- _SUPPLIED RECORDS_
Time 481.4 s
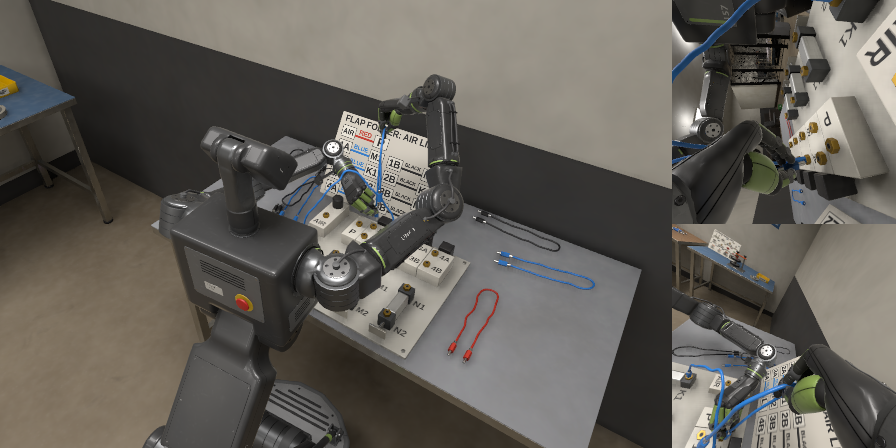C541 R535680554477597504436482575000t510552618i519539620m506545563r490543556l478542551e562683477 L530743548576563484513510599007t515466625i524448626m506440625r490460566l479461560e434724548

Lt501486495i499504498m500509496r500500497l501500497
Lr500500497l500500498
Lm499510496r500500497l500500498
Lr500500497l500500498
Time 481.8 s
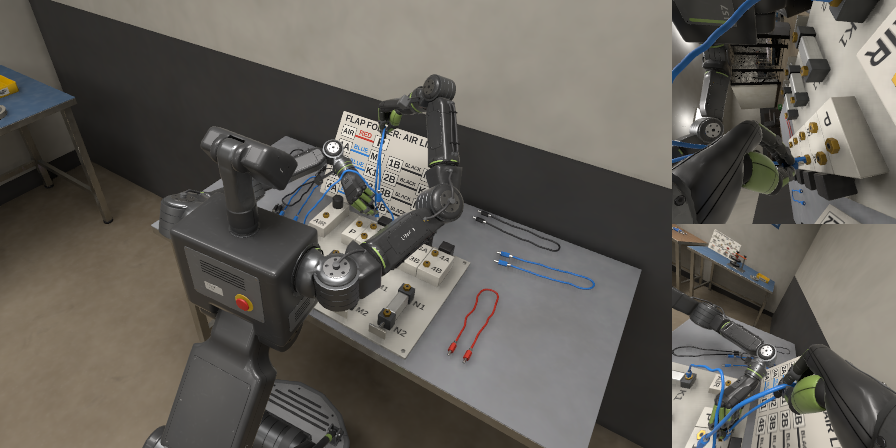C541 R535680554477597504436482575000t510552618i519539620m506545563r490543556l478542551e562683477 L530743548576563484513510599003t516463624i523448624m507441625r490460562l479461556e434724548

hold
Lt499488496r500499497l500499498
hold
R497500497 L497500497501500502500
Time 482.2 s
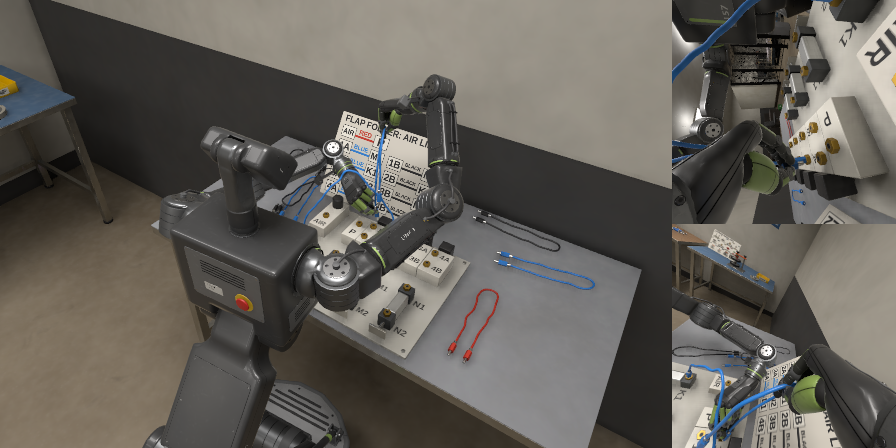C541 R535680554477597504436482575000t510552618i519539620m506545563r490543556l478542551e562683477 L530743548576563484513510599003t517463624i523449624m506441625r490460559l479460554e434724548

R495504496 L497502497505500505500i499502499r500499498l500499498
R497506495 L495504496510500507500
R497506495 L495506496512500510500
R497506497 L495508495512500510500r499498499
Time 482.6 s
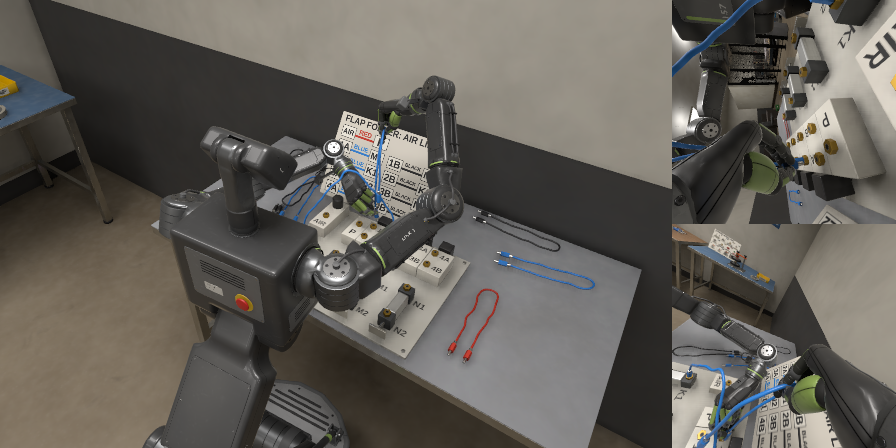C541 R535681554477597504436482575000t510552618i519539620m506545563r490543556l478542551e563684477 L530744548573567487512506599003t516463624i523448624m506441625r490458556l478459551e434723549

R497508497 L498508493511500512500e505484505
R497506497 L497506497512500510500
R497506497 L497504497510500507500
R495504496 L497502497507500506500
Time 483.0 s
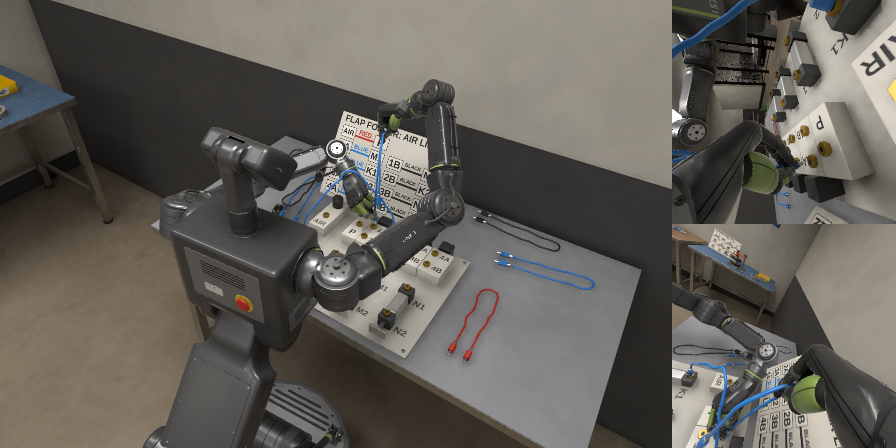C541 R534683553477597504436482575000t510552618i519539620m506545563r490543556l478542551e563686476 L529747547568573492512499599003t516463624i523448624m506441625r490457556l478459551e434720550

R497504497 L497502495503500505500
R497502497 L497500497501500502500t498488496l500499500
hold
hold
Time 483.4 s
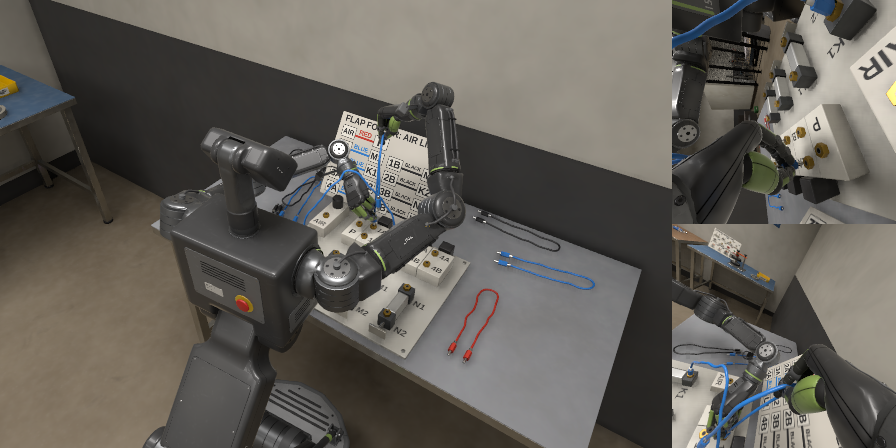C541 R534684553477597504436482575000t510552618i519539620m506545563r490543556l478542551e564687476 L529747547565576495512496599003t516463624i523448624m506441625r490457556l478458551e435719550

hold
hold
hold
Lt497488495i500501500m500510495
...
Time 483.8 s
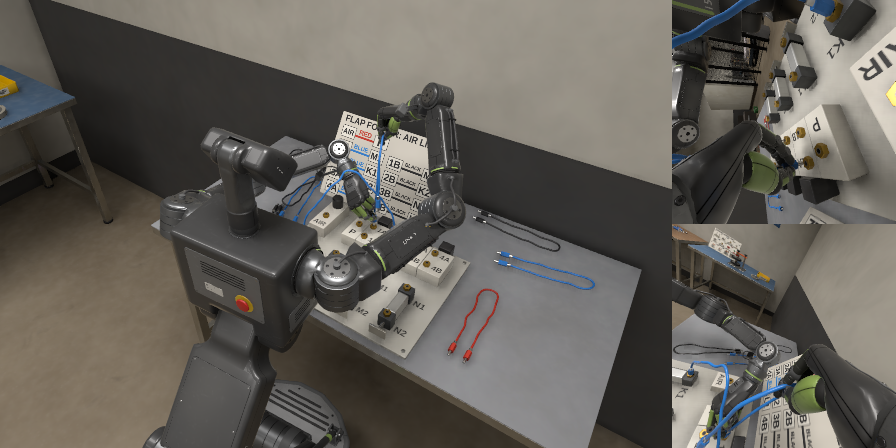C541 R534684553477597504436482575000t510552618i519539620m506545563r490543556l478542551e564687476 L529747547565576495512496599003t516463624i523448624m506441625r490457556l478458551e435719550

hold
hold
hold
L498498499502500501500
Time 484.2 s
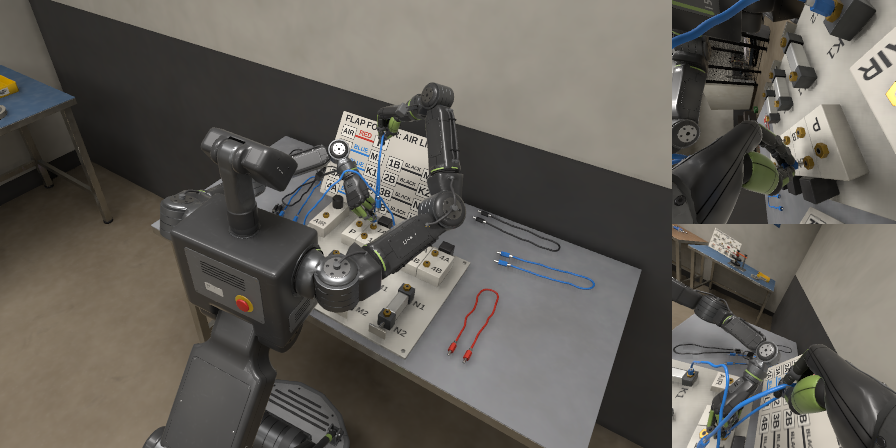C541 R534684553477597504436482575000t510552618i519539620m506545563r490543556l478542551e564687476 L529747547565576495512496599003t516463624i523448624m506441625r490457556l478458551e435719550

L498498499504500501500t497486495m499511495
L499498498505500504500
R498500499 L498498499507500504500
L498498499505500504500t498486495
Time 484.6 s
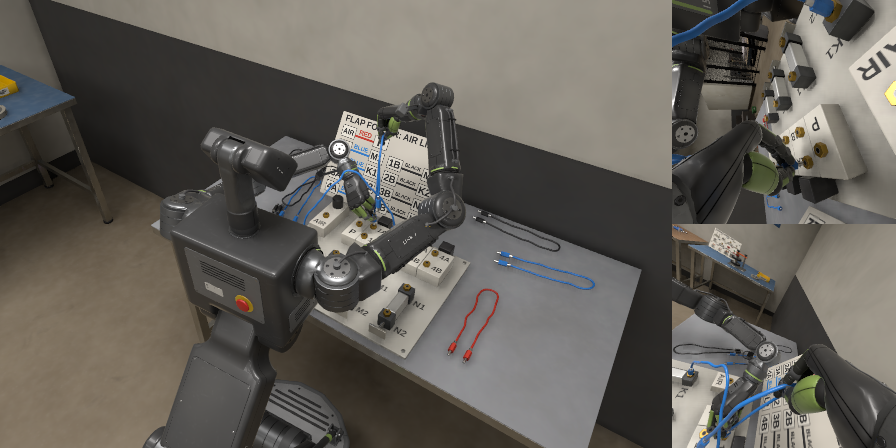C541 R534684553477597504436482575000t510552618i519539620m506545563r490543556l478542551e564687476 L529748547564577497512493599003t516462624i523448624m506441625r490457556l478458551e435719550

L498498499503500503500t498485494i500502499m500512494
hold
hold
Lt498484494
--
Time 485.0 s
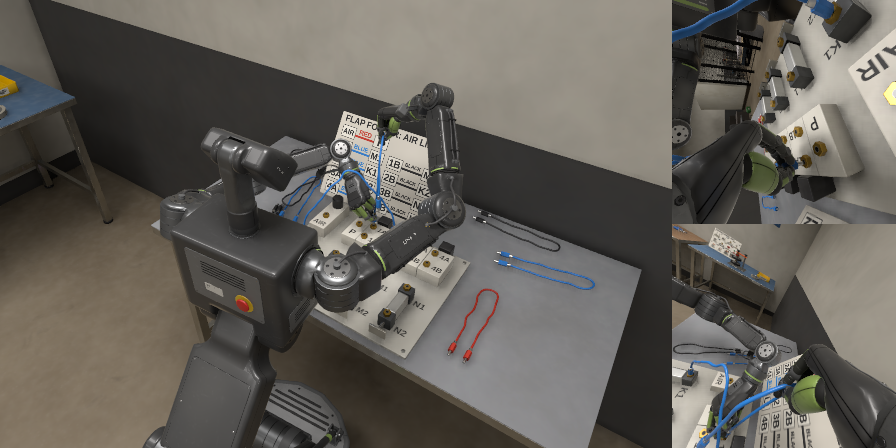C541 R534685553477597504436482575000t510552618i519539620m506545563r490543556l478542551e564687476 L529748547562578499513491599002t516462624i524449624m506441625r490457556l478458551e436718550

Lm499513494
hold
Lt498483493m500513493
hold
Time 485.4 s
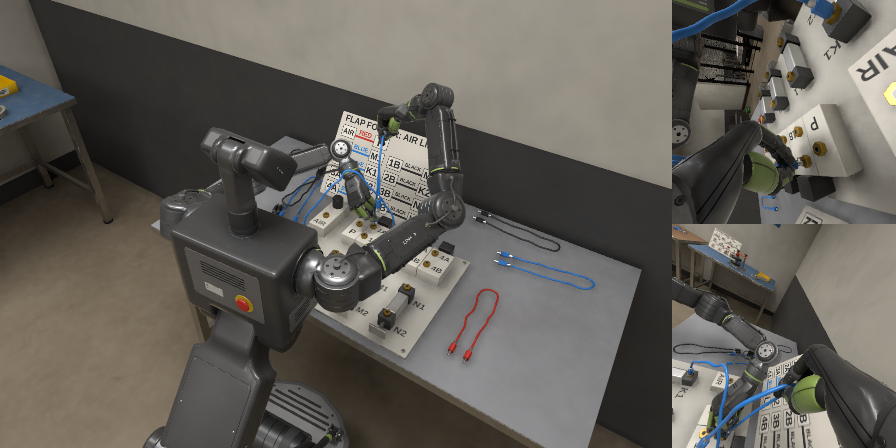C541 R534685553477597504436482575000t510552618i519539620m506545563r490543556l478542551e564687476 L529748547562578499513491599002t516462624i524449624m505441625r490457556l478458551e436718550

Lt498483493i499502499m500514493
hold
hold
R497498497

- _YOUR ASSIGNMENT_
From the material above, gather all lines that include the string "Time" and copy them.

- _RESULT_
Time 481.4 s
Time 481.8 s
Time 482.2 s
Time 482.6 s
Time 483.0 s
Time 483.4 s
Time 483.8 s
Time 484.2 s
Time 484.6 s
Time 485.0 s
Time 485.4 s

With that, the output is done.